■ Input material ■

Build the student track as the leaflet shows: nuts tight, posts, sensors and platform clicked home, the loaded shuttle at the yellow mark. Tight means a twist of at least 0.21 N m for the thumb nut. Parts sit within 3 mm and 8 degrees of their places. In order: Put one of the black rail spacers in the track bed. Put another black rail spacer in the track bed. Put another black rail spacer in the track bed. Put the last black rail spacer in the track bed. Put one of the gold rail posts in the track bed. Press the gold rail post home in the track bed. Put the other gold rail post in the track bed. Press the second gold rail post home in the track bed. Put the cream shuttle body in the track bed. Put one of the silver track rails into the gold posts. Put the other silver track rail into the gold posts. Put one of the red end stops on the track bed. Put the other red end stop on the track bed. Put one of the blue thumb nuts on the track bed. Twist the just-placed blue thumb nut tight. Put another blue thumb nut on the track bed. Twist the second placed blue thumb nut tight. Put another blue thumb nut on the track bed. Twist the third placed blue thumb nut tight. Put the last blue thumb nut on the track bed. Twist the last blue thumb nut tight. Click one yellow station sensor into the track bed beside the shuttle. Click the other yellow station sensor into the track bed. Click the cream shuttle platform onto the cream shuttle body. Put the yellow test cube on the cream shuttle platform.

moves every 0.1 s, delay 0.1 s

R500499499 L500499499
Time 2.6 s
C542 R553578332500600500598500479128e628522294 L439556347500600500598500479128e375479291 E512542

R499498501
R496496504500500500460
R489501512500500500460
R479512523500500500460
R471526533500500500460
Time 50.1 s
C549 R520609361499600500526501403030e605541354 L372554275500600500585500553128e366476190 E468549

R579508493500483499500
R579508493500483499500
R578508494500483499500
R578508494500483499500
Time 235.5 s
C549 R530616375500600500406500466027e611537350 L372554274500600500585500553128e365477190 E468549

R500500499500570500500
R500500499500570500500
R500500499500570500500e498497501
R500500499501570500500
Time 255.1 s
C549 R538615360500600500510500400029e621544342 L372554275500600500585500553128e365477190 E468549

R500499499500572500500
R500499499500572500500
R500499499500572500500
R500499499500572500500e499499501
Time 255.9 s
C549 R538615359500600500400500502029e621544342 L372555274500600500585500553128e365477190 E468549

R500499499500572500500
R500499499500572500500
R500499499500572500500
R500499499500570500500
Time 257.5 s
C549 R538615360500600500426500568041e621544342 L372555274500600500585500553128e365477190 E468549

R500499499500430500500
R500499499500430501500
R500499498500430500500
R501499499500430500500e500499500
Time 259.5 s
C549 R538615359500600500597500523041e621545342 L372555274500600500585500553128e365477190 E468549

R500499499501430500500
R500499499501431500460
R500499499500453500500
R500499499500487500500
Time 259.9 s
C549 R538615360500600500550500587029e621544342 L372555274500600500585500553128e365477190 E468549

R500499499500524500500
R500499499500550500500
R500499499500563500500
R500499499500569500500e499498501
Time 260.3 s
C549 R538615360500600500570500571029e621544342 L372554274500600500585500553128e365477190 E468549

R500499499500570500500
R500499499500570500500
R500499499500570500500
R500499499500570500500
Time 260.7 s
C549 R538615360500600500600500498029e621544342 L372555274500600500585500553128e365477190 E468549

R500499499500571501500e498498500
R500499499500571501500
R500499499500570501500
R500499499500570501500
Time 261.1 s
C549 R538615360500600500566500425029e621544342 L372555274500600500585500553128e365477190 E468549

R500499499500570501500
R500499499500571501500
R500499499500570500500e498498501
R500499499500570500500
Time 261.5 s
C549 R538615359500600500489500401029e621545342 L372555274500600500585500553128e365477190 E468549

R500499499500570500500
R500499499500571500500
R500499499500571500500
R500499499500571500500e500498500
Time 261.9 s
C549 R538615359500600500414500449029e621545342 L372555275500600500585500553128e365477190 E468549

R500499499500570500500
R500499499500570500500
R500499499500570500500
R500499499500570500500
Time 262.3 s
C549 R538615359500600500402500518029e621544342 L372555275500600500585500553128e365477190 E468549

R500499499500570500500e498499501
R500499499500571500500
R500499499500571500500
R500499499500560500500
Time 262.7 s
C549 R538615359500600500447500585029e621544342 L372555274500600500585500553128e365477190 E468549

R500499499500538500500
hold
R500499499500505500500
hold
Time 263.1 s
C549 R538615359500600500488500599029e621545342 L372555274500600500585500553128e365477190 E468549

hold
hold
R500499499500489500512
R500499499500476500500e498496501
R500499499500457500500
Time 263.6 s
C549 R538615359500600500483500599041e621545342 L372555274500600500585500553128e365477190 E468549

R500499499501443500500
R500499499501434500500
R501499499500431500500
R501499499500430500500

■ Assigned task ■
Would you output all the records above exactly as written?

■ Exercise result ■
Build the student track as the leaflet shows: nuts tight, posts, sensors and platform clicked home, the loaded shuttle at the yellow mark. Tight means a twist of at least 0.21 N m for the thumb nut. Parts sit within 3 mm and 8 degrees of their places. In order: Put one of the black rail spacers in the track bed. Put another black rail spacer in the track bed. Put another black rail spacer in the track bed. Put the last black rail spacer in the track bed. Put one of the gold rail posts in the track bed. Press the gold rail post home in the track bed. Put the other gold rail post in the track bed. Press the second gold rail post home in the track bed. Put the cream shuttle body in the track bed. Put one of the silver track rails into the gold posts. Put the other silver track rail into the gold posts. Put one of the red end stops on the track bed. Put the other red end stop on the track bed. Put one of the blue thumb nuts on the track bed. Twist the just-placed blue thumb nut tight. Put another blue thumb nut on the track bed. Twist the second placed blue thumb nut tight. Put another blue thumb nut on the track bed. Twist the third placed blue thumb nut tight. Put the last blue thumb nut on the track bed. Twist the last blue thumb nut tight. Click one yellow station sensor into the track bed beside the shuttle. Click the other yellow station sensor into the track bed. Click the cream shuttle platform onto the cream shuttle body. Put the yellow test cube on the cream shuttle platform.

moves every 0.1 s, delay 0.1 s

R500499499 L500499499
Time 2.6 s
C542 R553578332500600500598500479128e628522294 L439556347500600500598500479128e375479291 E512542

R499498501
R496496504500500500460
R489501512500500500460
R479512523500500500460
R471526533500500500460
Time 50.1 s
C549 R520609361499600500526501403030e605541354 L372554275500600500585500553128e366476190 E468549

R579508493500483499500
R579508493500483499500
R578508494500483499500
R578508494500483499500
Time 235.5 s
C549 R530616375500600500406500466027e611537350 L372554274500600500585500553128e365477190 E468549

R500500499500570500500
R500500499500570500500
R500500499500570500500e498497501
R500500499501570500500
Time 255.1 s
C549 R538615360500600500510500400029e621544342 L372554275500600500585500553128e365477190 E468549

R500499499500572500500
R500499499500572500500
R500499499500572500500
R500499499500572500500e499499501
Time 255.9 s
C549 R538615359500600500400500502029e621544342 L372555274500600500585500553128e365477190 E468549

R500499499500572500500
R500499499500572500500
R500499499500572500500
R500499499500570500500
Time 257.5 s
C549 R538615360500600500426500568041e621544342 L372555274500600500585500553128e365477190 E468549

R500499499500430500500
R500499499500430501500
R500499498500430500500
R501499499500430500500e500499500
Time 259.5 s
C549 R538615359500600500597500523041e621545342 L372555274500600500585500553128e365477190 E468549

R500499499501430500500
R500499499501431500460
R500499499500453500500
R500499499500487500500
Time 259.9 s
C549 R538615360500600500550500587029e621544342 L372555274500600500585500553128e365477190 E468549

R500499499500524500500
R500499499500550500500
R500499499500563500500
R500499499500569500500e499498501
Time 260.3 s
C549 R538615360500600500570500571029e621544342 L372554274500600500585500553128e365477190 E468549

R500499499500570500500
R500499499500570500500
R500499499500570500500
R500499499500570500500
Time 260.7 s
C549 R538615360500600500600500498029e621544342 L372555274500600500585500553128e365477190 E468549

R500499499500571501500e498498500
R500499499500571501500
R500499499500570501500
R500499499500570501500
Time 261.1 s
C549 R538615360500600500566500425029e621544342 L372555274500600500585500553128e365477190 E468549

R500499499500570501500
R500499499500571501500
R500499499500570500500e498498501
R500499499500570500500
Time 261.5 s
C549 R538615359500600500489500401029e621545342 L372555274500600500585500553128e365477190 E468549

R500499499500570500500
R500499499500571500500
R500499499500571500500
R500499499500571500500e500498500
Time 261.9 s
C549 R538615359500600500414500449029e621545342 L372555275500600500585500553128e365477190 E468549

R500499499500570500500
R500499499500570500500
R500499499500570500500
R500499499500570500500
Time 262.3 s
C549 R538615359500600500402500518029e621544342 L372555275500600500585500553128e365477190 E468549

R500499499500570500500e498499501
R500499499500571500500
R500499499500571500500
R500499499500560500500
Time 262.7 s
C549 R538615359500600500447500585029e621544342 L372555274500600500585500553128e365477190 E468549

R500499499500538500500
hold
R500499499500505500500
hold
Time 263.1 s
C549 R538615359500600500488500599029e621545342 L372555274500600500585500553128e365477190 E468549

hold
hold
R500499499500489500512
R500499499500476500500e498496501
R500499499500457500500
Time 263.6 s
C549 R538615359500600500483500599041e621545342 L372555274500600500585500553128e365477190 E468549

R500499499501443500500
R500499499501434500500
R501499499500431500500
R501499499500430500500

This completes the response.